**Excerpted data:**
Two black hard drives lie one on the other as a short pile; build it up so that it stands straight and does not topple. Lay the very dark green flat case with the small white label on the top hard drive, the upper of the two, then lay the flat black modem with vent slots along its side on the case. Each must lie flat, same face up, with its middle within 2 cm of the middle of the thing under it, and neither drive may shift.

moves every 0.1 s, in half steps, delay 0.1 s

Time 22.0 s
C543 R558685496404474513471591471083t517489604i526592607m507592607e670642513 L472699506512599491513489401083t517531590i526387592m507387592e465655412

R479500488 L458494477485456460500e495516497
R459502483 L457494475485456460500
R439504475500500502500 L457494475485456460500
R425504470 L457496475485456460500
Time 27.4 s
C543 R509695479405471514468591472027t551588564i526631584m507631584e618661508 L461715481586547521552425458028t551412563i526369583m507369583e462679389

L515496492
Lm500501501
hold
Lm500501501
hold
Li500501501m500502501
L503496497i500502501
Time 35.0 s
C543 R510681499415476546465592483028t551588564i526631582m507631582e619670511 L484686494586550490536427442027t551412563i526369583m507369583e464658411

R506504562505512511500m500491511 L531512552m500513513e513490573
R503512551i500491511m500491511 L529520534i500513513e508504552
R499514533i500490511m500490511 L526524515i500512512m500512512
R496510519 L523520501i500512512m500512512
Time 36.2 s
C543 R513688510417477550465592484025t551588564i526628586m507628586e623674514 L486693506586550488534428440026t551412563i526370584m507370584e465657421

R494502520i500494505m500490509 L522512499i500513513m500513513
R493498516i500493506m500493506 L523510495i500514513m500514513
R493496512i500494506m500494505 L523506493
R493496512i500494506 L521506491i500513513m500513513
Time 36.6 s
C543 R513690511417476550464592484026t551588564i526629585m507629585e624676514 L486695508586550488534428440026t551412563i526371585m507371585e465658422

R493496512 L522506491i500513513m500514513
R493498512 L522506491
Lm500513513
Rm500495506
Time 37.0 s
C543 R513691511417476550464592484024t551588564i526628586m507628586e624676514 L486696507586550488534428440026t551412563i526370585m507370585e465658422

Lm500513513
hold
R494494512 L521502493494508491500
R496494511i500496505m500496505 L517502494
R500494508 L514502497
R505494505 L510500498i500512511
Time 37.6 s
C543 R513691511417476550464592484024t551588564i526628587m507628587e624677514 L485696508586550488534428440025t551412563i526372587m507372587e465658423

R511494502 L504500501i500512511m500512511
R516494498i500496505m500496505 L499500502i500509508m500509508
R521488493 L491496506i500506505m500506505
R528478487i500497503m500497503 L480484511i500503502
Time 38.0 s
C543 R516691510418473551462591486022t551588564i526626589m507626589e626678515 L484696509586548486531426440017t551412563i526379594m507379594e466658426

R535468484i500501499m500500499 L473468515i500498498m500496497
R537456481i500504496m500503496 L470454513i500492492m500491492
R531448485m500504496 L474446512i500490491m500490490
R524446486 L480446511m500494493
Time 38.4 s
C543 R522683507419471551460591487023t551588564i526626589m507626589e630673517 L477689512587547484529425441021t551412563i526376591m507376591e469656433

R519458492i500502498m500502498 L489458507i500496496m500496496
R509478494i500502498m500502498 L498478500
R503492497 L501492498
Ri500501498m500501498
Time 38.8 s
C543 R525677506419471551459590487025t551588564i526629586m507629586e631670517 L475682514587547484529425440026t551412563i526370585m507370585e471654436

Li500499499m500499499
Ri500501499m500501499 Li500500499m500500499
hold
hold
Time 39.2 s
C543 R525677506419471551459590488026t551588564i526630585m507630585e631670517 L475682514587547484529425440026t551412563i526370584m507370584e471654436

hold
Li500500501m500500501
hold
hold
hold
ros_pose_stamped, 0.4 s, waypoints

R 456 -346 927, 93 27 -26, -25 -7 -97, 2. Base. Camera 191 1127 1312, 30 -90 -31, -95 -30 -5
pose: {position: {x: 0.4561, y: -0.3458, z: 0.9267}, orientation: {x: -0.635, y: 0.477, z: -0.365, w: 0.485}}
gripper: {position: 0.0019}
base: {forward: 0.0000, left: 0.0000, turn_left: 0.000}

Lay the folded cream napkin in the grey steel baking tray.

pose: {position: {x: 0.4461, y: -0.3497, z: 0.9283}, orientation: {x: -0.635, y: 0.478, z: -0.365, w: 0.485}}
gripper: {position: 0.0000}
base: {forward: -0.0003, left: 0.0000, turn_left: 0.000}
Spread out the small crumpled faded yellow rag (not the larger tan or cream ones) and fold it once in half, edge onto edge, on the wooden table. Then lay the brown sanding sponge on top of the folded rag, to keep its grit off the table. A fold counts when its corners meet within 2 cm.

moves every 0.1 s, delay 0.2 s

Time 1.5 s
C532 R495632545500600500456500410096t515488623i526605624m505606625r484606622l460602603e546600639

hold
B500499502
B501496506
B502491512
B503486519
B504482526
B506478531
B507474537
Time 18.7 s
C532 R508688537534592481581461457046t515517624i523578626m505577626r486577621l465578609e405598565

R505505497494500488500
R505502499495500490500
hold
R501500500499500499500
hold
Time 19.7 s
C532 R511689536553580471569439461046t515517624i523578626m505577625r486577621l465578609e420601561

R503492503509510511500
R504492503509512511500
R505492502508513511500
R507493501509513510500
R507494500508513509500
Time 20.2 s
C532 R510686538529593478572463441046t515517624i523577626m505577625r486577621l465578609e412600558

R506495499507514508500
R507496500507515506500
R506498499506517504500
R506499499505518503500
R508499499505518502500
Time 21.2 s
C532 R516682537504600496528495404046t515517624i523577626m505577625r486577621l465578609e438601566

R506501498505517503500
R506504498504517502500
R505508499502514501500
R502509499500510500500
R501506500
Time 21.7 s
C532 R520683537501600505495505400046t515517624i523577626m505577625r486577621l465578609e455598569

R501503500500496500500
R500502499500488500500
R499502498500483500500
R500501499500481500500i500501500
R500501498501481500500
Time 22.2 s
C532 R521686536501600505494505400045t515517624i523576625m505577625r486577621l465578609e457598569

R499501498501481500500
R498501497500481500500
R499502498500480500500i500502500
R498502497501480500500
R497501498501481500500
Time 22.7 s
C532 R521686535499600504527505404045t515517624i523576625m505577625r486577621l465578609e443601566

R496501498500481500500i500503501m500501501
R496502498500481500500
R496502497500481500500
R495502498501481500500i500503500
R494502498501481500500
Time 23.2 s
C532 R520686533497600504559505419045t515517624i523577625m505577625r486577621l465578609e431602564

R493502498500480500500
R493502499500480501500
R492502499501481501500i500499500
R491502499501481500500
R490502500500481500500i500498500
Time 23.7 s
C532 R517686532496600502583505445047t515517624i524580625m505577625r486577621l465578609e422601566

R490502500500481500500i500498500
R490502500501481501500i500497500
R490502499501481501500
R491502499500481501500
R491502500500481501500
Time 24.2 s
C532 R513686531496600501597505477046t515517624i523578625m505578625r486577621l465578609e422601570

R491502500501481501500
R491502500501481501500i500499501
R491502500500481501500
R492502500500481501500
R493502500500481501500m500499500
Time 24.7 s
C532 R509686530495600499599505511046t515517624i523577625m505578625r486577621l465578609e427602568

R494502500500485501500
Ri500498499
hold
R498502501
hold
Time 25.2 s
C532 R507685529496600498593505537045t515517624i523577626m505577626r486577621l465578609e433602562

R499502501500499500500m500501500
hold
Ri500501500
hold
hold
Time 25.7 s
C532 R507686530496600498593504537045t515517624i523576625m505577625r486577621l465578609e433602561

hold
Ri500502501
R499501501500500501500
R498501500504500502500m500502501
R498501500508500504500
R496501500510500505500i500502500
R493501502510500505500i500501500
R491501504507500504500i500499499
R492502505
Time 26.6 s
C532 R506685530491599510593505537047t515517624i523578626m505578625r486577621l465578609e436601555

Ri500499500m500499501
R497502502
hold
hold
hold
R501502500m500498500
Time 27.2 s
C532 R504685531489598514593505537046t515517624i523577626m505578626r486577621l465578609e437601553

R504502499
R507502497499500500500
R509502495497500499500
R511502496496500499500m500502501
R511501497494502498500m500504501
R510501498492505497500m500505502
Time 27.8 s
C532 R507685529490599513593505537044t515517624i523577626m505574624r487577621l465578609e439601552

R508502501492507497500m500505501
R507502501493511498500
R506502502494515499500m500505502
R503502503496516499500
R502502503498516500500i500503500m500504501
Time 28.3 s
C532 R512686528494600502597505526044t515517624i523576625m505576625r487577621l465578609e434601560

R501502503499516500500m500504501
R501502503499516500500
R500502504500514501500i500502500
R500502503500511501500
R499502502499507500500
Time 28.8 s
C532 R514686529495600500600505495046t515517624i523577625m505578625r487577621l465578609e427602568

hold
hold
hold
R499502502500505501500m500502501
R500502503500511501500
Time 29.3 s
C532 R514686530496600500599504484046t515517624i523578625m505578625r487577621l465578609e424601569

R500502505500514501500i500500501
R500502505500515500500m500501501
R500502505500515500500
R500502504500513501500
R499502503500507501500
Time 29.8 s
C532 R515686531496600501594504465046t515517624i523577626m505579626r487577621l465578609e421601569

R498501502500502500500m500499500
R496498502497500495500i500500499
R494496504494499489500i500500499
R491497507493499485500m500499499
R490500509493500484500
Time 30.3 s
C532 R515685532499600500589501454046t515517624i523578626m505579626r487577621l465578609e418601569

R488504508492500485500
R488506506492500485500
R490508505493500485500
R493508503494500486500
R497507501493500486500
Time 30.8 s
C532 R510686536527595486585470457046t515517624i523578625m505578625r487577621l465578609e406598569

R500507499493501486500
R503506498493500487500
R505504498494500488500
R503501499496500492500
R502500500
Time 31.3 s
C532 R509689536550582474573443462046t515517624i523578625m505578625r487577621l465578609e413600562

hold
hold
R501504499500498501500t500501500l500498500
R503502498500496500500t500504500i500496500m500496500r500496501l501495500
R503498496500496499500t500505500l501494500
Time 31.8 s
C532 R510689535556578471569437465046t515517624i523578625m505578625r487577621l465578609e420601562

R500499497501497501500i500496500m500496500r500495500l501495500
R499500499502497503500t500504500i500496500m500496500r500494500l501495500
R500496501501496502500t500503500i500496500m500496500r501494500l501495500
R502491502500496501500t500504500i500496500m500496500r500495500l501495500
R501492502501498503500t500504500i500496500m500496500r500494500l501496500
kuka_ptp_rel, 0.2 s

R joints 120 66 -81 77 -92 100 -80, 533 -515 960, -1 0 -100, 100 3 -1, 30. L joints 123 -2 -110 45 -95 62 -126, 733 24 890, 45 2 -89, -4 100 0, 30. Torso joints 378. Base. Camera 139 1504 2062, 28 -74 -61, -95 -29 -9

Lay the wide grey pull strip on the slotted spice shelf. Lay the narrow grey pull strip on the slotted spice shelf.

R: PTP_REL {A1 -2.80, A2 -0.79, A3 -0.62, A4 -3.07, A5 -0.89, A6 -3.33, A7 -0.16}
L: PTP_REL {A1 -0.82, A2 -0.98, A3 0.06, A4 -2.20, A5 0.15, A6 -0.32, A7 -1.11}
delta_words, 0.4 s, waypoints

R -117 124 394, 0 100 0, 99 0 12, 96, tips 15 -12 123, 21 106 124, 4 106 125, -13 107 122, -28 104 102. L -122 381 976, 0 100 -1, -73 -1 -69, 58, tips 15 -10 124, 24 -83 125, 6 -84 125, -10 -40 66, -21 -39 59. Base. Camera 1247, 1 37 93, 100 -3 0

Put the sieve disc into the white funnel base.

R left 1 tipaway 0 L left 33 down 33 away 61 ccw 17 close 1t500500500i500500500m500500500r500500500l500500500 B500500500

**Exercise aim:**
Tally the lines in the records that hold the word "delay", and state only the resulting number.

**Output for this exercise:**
2